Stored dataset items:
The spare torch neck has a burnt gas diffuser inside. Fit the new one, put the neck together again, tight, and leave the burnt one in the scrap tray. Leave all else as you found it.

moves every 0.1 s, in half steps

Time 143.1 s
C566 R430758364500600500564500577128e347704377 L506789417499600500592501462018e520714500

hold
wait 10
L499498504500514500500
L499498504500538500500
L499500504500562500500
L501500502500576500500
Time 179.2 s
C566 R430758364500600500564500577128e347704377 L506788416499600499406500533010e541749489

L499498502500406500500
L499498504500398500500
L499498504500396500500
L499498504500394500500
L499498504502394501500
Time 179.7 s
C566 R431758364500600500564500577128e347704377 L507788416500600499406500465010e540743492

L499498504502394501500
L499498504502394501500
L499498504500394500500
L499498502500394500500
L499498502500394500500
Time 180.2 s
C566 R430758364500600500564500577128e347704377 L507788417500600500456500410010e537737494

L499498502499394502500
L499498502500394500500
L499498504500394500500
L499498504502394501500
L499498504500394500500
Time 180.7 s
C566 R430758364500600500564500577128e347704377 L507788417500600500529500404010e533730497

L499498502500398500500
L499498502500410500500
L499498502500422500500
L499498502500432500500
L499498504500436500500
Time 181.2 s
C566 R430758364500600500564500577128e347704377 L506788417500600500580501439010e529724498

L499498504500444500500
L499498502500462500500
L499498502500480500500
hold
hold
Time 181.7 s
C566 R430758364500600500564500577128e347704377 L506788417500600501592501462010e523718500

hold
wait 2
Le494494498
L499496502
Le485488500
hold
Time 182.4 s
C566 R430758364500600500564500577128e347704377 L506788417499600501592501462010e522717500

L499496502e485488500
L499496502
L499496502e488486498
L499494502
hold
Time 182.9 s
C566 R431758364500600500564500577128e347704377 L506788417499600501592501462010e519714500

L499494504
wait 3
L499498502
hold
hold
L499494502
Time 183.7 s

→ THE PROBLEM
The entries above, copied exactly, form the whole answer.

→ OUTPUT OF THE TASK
The spare torch neck has a burnt gas diffuser inside. Fit the new one, put the neck together again, tight, and leave the burnt one in the scrap tray. Leave all else as you found it.

moves every 0.1 s, in half steps

Time 143.1 s
C566 R430758364500600500564500577128e347704377 L506789417499600500592501462018e520714500

hold
wait 10
L499498504500514500500
L499498504500538500500
L499500504500562500500
L501500502500576500500
Time 179.2 s
C566 R430758364500600500564500577128e347704377 L506788416499600499406500533010e541749489

L499498502500406500500
L499498504500398500500
L499498504500396500500
L499498504500394500500
L499498504502394501500
Time 179.7 s
C566 R431758364500600500564500577128e347704377 L507788416500600499406500465010e540743492

L499498504502394501500
L499498504502394501500
L499498504500394500500
L499498502500394500500
L499498502500394500500
Time 180.2 s
C566 R430758364500600500564500577128e347704377 L507788417500600500456500410010e537737494

L499498502499394502500
L499498502500394500500
L499498504500394500500
L499498504502394501500
L499498504500394500500
Time 180.7 s
C566 R430758364500600500564500577128e347704377 L507788417500600500529500404010e533730497

L499498502500398500500
L499498502500410500500
L499498502500422500500
L499498502500432500500
L499498504500436500500
Time 181.2 s
C566 R430758364500600500564500577128e347704377 L506788417500600500580501439010e529724498

L499498504500444500500
L499498502500462500500
L499498502500480500500
hold
hold
Time 181.7 s
C566 R430758364500600500564500577128e347704377 L506788417500600501592501462010e523718500

hold
wait 2
Le494494498
L499496502
Le485488500
hold
Time 182.4 s
C566 R430758364500600500564500577128e347704377 L506788417499600501592501462010e522717500

L499496502e485488500
L499496502
L499496502e488486498
L499494502
hold
Time 182.9 s
C566 R431758364500600500564500577128e347704377 L506788417499600501592501462010e519714500

L499494504
wait 3
L499498502
hold
hold
L499494502
Time 183.7 s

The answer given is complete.